The C++ extension wasn't built properly. Try:

```bash
# Clean and rebuild
pip uninstall jpeg2dct-numpy
pip install --no-cache-dir jpeg2dct-numpy

# Or from source:
pip install -e . --force-reinstall --no-cache-dir
```

</details>

<details>
<summary><b>❌ ImportError: libjpeg.so.X: cannot open shared object file (Linux)</b></summary>

If you see this error even with pre-built wheels, your system might be missing the libjpeg runtime library.

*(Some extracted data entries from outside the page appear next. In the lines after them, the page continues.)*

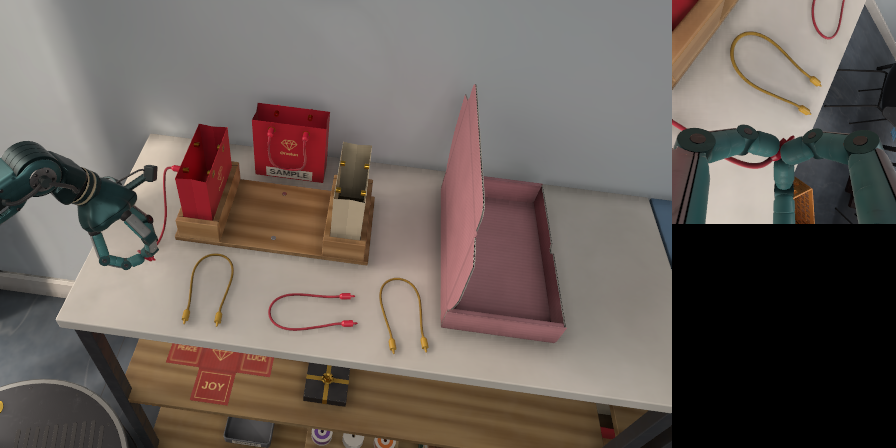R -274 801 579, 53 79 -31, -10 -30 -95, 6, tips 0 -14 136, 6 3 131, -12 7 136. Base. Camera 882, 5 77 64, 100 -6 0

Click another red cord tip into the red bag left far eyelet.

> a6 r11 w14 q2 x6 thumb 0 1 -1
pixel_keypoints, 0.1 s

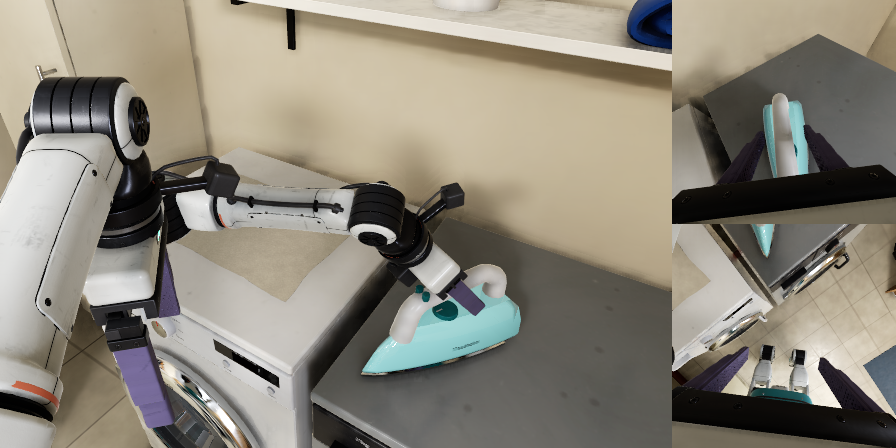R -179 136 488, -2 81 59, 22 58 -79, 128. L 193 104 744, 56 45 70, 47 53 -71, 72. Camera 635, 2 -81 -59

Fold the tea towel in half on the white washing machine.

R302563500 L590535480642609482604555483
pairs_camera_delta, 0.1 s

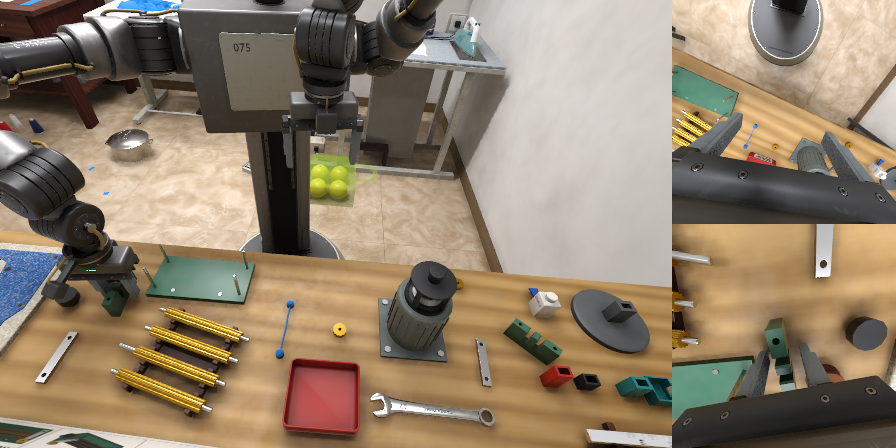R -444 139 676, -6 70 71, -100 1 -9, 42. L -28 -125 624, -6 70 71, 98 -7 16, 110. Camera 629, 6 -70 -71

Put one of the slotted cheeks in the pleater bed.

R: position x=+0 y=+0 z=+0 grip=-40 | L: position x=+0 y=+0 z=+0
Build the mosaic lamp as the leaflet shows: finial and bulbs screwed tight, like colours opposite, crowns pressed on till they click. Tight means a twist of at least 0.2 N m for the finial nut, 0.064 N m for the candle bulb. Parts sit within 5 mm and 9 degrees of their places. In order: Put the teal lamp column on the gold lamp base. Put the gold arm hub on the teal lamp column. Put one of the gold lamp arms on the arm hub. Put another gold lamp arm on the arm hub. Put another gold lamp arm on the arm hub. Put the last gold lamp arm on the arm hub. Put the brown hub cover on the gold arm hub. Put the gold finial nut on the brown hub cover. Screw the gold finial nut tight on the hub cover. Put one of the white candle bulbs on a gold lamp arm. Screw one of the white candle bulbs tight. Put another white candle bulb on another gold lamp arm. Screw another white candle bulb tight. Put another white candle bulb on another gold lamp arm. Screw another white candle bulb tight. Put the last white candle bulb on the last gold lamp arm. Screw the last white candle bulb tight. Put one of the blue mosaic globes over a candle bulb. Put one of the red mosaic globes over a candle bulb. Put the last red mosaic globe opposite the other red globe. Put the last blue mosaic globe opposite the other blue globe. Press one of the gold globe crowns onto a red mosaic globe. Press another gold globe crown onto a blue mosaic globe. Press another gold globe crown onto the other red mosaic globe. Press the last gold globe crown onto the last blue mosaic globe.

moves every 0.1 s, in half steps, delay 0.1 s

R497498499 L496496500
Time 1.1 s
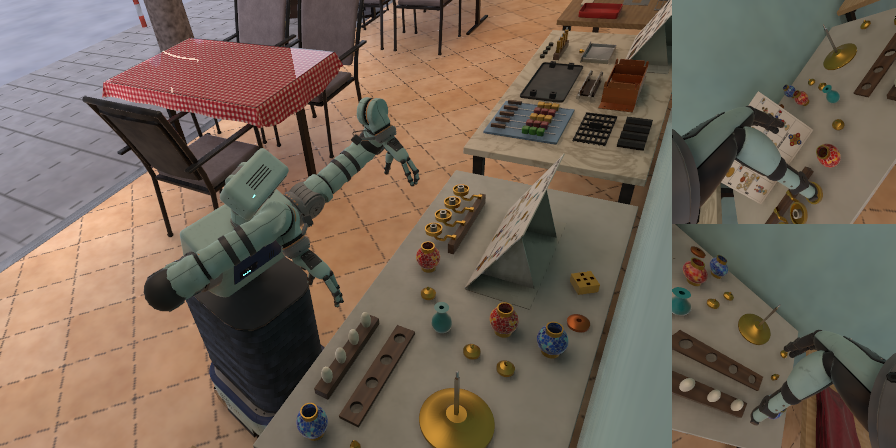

Install it:

```bash
# Ubuntu/Debian
sudo apt-get install libjpeg-turbo8

# Fedora/RHEL/CentOS
sudo dnf install libjpeg-turbo
```

Note: The pre-built wheels should work without this on most modern Linux systems (manylinux compatible).

</details>

<details>
<summary><b>✓ Manual Library Path Configuration</b></summary>

If libjpeg is installed in a custom location, set environment variables:

**Linux/macOS:**
```bash
export C_INCLUDE_PATH=/path/to/jpeg/include:$C_INCLUDE_PATH
export LIBRARY_PATH=/path/to/jpeg/lib:$LIBRARY_PATH
export LD_LIBRARY_PATH=/path/to/jpeg/lib:$LD_LIBRARY_PATH
pip install jpeg2dct-numpy
```

**Windows:**
```powershell
$env:INCLUDE = "C:\path\to\jpeg\include;$env:INCLUDE"
$env:LIB = "C:\path\to\jpeg\lib;$env:LIB"
pip install jpeg2dct-numpy
```

</details>

---

## About This Fork

This fork is maintained by [Chun Chet Ng](https://github.com/chunchet-ng) and includes the following improvements over the original [uber-research/jpeg2dct](https://github.com/uber-research/jpeg2dct):

### What's New
- ✅ **Pre-built wheels with bundled libjpeg** - No system dependencies needed!
- ✅ **Python 3.10-3.14 support** (original supported up to 3.7)
- ✅ **Multi-platform wheels** - Linux (manylinux), macOS (Intel & Apple Silicon), Windows
- ✅ **Apple Silicon (M1/M2/M3) native support** for macOS
- ✅ **Automated releases** with semantic versioning
- ✅ **CI/CD with GitHub Actions** for automated testing and publishing
- ✅ **Modern Python packaging** with pyproject.toml
- ✅ **Improved documentation** with clear installation instructions
- ✅ **No TensorFlow dependency** - Pure NumPy implementation

### Why This Fork Exists
The original uber-research/jpeg2dct repository has been inactive since 2020. This fork aims to:
1. Keep the library compatible with modern Python versions
2. Provide easy installation with pre-built wheels (no compilation needed!)
3. Fix build issues on modern systems (especially macOS)
4. Provide ongoing maintenance and support
5. Make installation as simple as `pip install jpeg2dct-numpy`

### License
See [LICENSE](LICENSE) for full details.

### Contributing
Issues and pull requests are welcome!